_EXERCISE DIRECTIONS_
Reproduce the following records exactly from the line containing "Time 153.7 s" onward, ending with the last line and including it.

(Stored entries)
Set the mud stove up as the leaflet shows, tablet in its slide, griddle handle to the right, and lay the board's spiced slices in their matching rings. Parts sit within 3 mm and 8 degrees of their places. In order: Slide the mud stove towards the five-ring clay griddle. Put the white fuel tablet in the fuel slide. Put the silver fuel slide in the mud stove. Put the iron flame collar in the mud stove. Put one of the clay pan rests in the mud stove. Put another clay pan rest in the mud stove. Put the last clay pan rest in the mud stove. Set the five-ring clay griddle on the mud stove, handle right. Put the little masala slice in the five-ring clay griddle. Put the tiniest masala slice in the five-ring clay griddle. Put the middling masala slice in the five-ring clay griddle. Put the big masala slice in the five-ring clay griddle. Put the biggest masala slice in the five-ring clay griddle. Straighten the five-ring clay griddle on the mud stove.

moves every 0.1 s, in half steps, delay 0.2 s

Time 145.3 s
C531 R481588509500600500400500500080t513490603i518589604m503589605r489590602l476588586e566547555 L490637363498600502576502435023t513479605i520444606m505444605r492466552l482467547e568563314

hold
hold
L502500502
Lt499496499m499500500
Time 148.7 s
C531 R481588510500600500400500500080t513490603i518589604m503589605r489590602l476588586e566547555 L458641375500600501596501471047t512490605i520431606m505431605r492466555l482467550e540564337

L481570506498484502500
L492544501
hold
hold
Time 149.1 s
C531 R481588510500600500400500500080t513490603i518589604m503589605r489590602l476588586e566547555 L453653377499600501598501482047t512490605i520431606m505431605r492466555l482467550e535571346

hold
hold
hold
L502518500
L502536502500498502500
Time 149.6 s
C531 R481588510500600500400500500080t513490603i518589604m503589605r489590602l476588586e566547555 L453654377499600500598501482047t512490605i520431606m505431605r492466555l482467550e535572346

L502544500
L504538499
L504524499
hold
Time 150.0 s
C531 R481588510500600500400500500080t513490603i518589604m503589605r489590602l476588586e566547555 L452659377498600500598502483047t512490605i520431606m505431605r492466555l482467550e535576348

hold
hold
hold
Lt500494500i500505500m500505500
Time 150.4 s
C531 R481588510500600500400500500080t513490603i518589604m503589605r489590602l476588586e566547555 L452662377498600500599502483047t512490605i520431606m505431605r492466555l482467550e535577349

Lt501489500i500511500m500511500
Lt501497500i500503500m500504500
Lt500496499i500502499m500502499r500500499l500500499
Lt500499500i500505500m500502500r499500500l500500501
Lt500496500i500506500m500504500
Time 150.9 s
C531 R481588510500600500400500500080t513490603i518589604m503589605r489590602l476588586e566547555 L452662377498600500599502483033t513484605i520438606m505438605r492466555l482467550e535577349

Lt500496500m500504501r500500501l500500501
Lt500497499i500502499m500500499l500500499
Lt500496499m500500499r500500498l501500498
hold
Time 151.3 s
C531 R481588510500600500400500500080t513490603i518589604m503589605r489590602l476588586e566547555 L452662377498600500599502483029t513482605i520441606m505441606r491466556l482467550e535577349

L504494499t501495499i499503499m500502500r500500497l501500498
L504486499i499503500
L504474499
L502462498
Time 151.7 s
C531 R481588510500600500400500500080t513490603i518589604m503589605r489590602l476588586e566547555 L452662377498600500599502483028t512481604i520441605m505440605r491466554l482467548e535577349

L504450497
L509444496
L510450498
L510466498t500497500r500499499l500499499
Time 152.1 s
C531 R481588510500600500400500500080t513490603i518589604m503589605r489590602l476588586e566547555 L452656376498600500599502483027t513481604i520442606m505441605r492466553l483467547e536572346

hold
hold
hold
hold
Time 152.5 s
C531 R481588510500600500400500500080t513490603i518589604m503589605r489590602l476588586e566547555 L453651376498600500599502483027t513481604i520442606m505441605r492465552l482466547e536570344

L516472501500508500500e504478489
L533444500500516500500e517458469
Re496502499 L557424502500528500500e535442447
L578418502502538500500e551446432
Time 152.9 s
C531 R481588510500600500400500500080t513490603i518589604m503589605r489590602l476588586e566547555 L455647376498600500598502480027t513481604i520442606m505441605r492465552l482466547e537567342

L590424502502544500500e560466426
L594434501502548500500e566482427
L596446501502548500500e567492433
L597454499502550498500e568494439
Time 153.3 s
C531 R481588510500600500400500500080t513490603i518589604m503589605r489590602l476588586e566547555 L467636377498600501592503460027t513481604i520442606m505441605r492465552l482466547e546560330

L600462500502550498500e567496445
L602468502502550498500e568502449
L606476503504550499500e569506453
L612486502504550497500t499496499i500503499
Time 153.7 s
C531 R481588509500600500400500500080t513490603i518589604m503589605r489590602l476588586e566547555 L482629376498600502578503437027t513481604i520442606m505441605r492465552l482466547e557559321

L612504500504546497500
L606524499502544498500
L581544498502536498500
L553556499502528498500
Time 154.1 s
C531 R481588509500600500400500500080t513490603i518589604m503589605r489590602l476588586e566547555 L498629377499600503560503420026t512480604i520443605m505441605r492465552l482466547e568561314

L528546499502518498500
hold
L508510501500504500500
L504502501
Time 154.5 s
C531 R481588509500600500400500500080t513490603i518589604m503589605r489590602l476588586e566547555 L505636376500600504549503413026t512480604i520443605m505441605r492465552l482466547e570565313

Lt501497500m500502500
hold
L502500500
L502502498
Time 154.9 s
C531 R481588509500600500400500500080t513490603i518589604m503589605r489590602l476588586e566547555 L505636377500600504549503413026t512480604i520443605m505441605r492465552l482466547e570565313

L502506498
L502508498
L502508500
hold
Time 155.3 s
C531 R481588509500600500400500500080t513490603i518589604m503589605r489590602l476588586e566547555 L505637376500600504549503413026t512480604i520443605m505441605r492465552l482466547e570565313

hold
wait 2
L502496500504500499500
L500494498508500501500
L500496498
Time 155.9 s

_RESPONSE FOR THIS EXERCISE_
Time 153.7 s
C531 R481588509500600500400500500080t513490603i518589604m503589605r489590602l476588586e566547555 L482629376498600502578503437027t513481604i520442606m505441605r492465552l482466547e557559321

L612504500504546497500
L606524499502544498500
L581544498502536498500
L553556499502528498500
Time 154.1 s
C531 R481588509500600500400500500080t513490603i518589604m503589605r489590602l476588586e566547555 L498629377499600503560503420026t512480604i520443605m505441605r492465552l482466547e568561314

L528546499502518498500
hold
L508510501500504500500
L504502501
Time 154.5 s
C531 R481588509500600500400500500080t513490603i518589604m503589605r489590602l476588586e566547555 L505636376500600504549503413026t512480604i520443605m505441605r492465552l482466547e570565313

Lt501497500m500502500
hold
L502500500
L502502498
Time 154.9 s
C531 R481588509500600500400500500080t513490603i518589604m503589605r489590602l476588586e566547555 L505636377500600504549503413026t512480604i520443605m505441605r492465552l482466547e570565313

L502506498
L502508498
L502508500
hold
Time 155.3 s
C531 R481588509500600500400500500080t513490603i518589604m503589605r489590602l476588586e566547555 L505637376500600504549503413026t512480604i520443605m505441605r492465552l482466547e570565313

hold
wait 2
L502496500504500499500
L500494498508500501500
L500496498
Time 155.9 s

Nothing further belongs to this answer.